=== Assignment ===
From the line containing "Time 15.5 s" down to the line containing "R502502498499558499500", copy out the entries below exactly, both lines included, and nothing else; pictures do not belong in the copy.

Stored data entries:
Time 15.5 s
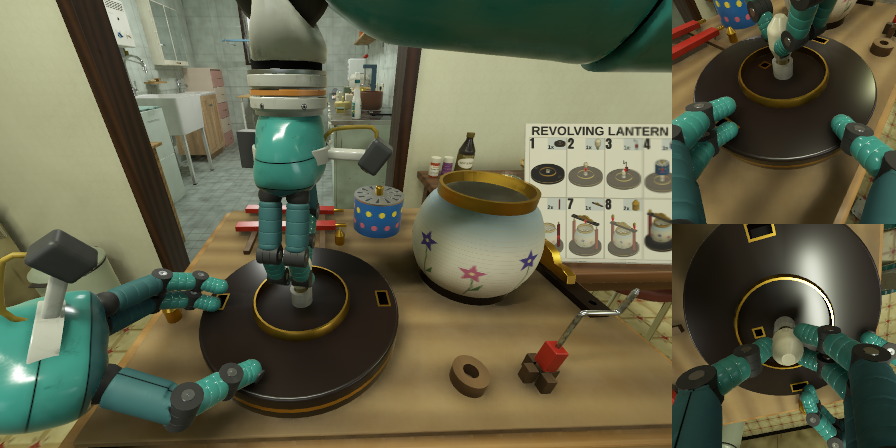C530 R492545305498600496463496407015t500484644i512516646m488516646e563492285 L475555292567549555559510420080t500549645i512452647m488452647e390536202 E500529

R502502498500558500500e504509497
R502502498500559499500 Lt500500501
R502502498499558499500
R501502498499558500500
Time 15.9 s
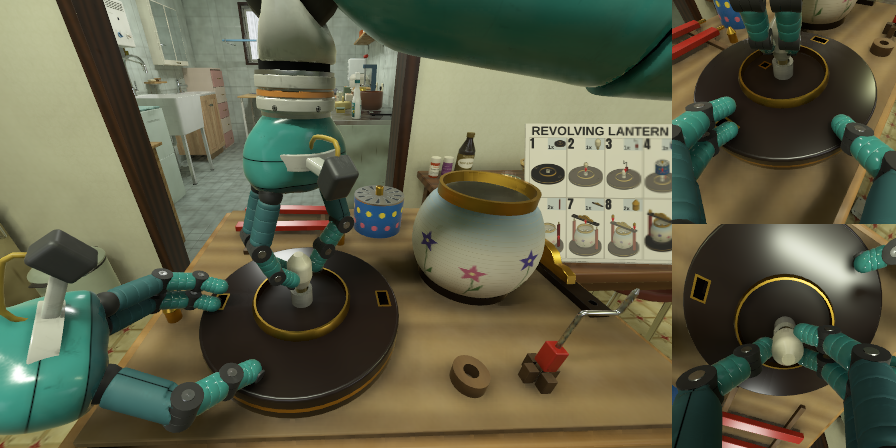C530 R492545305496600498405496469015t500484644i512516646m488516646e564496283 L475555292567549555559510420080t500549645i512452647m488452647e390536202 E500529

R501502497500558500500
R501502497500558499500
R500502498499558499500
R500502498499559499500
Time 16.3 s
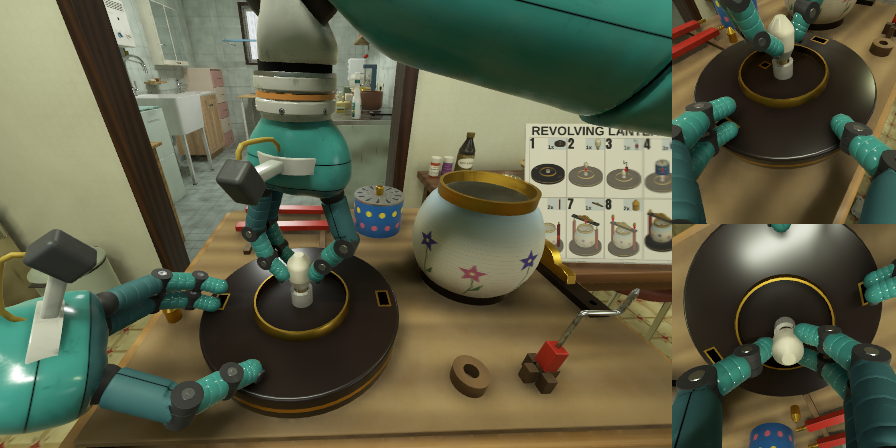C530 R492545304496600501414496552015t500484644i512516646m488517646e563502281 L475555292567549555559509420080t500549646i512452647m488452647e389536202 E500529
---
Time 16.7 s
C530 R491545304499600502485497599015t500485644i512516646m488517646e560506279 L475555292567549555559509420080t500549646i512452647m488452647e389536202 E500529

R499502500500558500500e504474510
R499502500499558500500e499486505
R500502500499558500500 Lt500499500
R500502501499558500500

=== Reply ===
Time 15.5 s
C530 R492545305498600496463496407015t500484644i512516646m488516646e563492285 L475555292567549555559510420080t500549645i512452647m488452647e390536202 E500529

R502502498500558500500e504509497
R502502498500559499500 Lt500500501
R502502498499558499500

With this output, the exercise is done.